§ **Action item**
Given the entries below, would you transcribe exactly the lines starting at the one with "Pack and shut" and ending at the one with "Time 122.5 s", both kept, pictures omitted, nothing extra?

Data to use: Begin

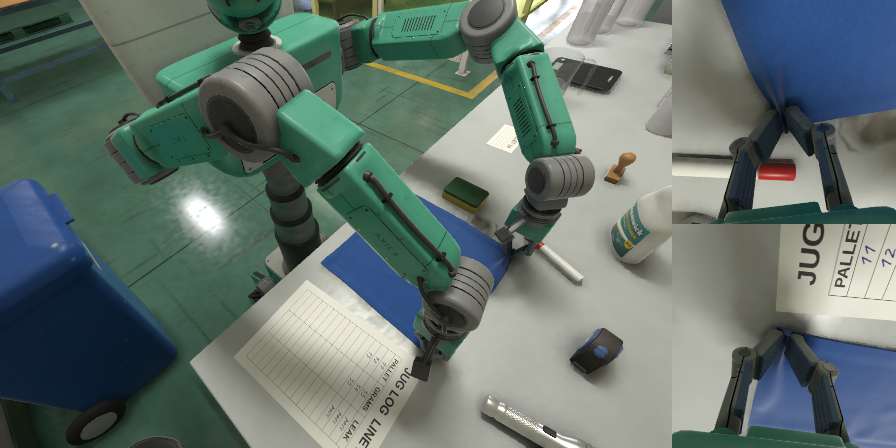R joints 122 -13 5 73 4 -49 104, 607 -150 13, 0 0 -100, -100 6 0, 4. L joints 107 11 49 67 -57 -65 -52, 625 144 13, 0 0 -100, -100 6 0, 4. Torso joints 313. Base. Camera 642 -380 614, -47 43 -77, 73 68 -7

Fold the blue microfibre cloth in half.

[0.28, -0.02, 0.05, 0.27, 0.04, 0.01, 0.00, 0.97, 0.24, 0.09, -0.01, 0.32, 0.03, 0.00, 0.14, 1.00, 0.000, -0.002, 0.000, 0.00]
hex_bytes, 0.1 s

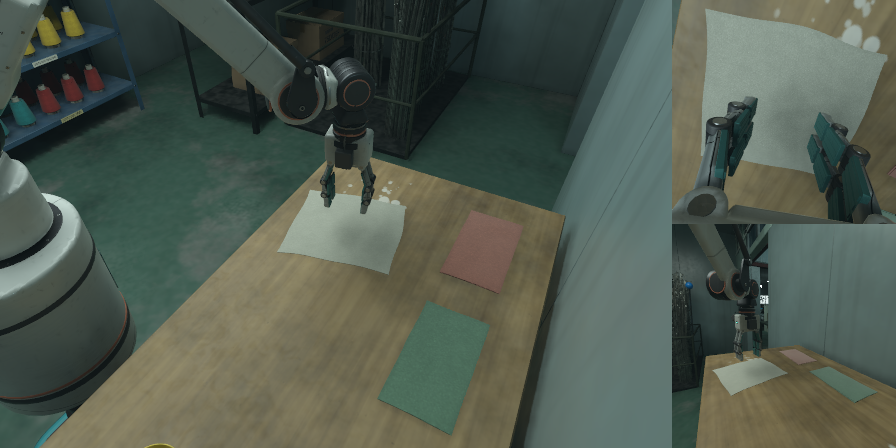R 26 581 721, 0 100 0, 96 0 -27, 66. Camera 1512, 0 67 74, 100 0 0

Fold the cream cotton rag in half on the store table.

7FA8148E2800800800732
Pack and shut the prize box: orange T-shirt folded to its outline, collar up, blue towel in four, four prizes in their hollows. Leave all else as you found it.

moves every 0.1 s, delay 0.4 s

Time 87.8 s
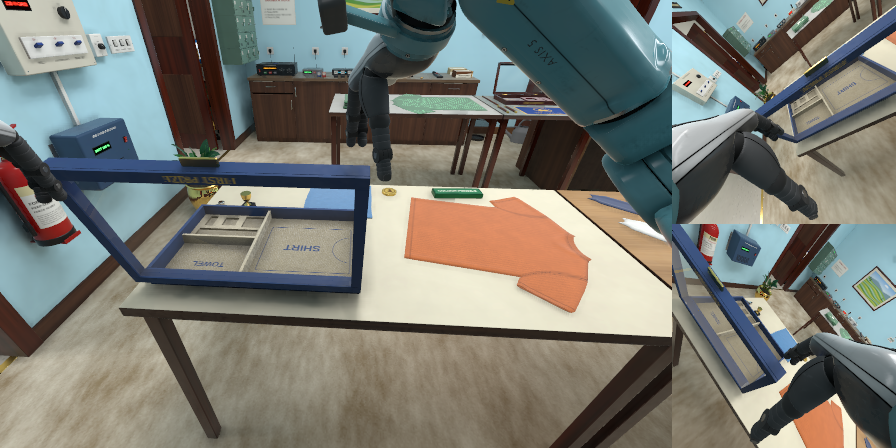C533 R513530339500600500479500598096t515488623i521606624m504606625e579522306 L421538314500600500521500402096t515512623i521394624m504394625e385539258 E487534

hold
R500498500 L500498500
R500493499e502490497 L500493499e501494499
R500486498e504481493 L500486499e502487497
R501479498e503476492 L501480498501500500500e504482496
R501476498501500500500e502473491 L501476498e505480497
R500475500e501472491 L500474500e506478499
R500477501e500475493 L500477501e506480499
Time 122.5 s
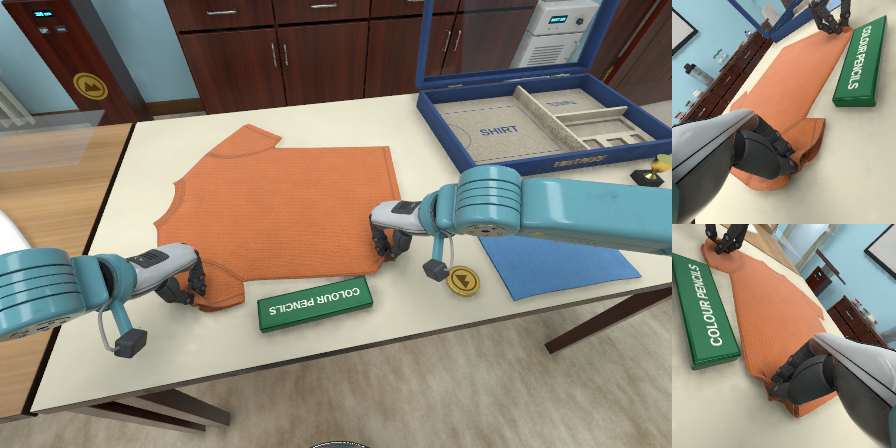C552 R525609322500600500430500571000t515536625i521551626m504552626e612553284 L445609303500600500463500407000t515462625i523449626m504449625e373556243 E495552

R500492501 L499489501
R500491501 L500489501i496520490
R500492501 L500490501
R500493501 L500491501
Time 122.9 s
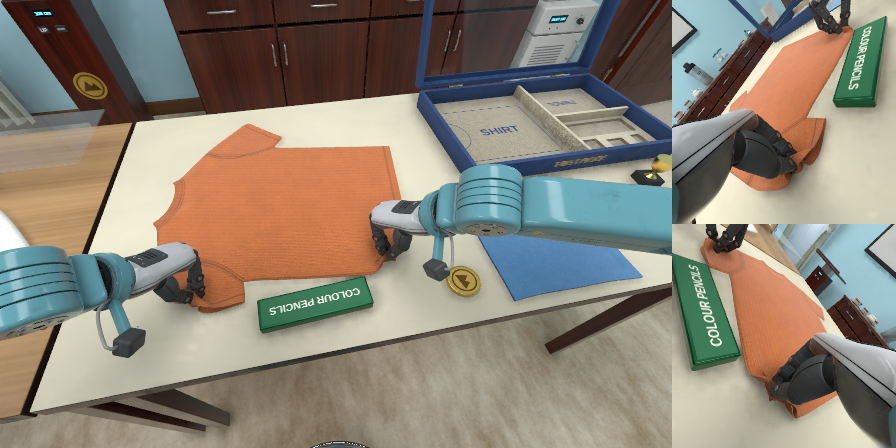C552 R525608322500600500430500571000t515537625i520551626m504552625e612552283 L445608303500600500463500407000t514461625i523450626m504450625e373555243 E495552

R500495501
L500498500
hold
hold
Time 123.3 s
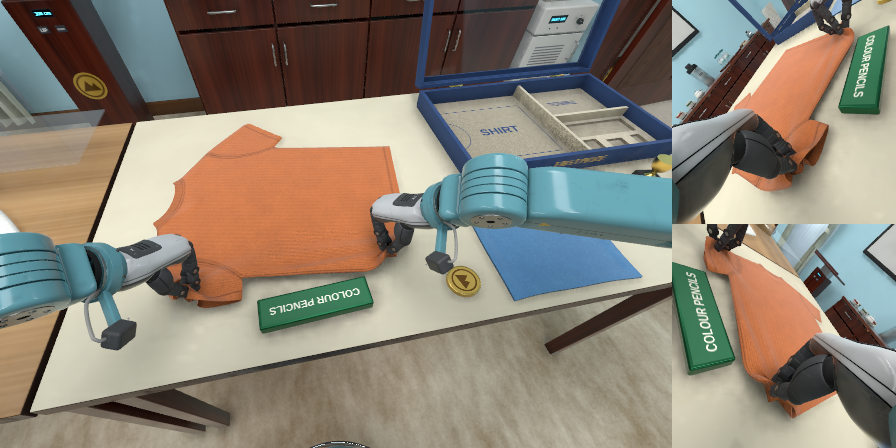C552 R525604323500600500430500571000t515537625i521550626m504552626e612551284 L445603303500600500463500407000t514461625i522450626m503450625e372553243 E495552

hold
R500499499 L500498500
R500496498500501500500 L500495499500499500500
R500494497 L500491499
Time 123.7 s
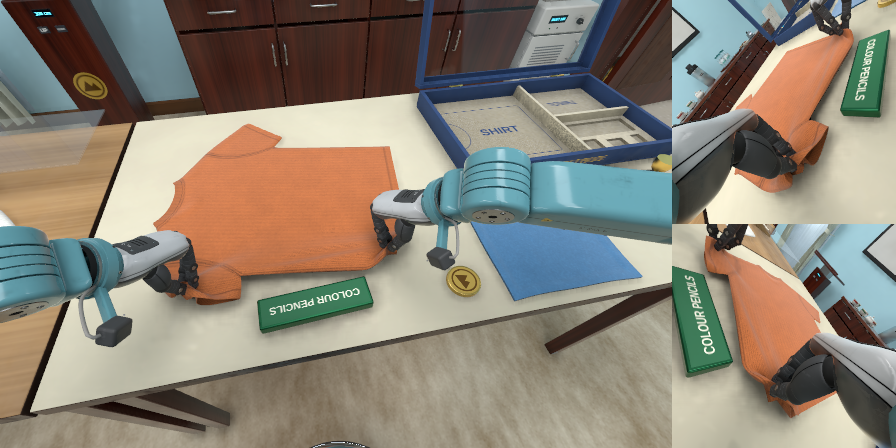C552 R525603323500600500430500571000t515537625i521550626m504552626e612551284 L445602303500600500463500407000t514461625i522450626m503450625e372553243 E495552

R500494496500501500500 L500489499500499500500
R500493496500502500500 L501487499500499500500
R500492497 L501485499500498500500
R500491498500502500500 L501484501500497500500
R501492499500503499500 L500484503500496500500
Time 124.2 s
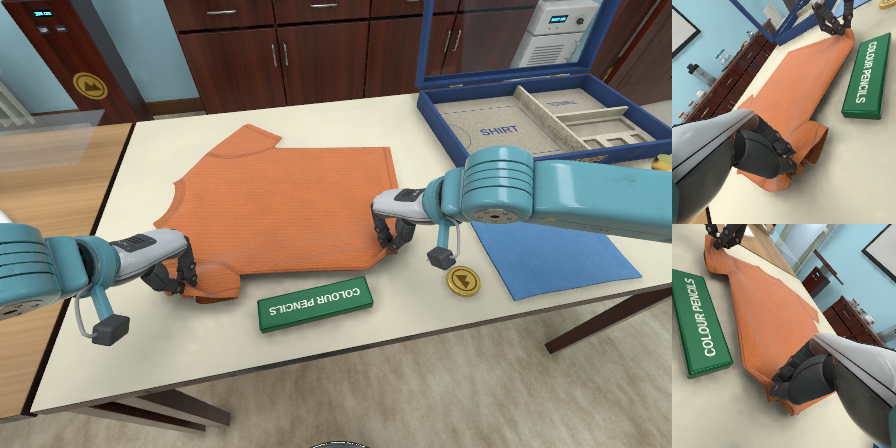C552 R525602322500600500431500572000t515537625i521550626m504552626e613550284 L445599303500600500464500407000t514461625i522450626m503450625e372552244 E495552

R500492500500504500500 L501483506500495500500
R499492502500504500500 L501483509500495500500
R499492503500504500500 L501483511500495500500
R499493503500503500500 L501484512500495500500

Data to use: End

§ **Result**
Pack and shut the prize box: orange T-shirt folded to its outline, collar up, blue towel in four, four prizes in their hollows. Leave all else as you found it.

moves every 0.1 s, delay 0.4 s

Time 87.8 s
C533 R513530339500600500479500598096t515488623i521606624m504606625e579522306 L421538314500600500521500402096t515512623i521394624m504394625e385539258 E487534

hold
R500498500 L500498500
R500493499e502490497 L500493499e501494499
R500486498e504481493 L500486499e502487497
R501479498e503476492 L501480498501500500500e504482496
R501476498501500500500e502473491 L501476498e505480497
R500475500e501472491 L500474500e506478499
R500477501e500475493 L500477501e506480499
Time 122.5 s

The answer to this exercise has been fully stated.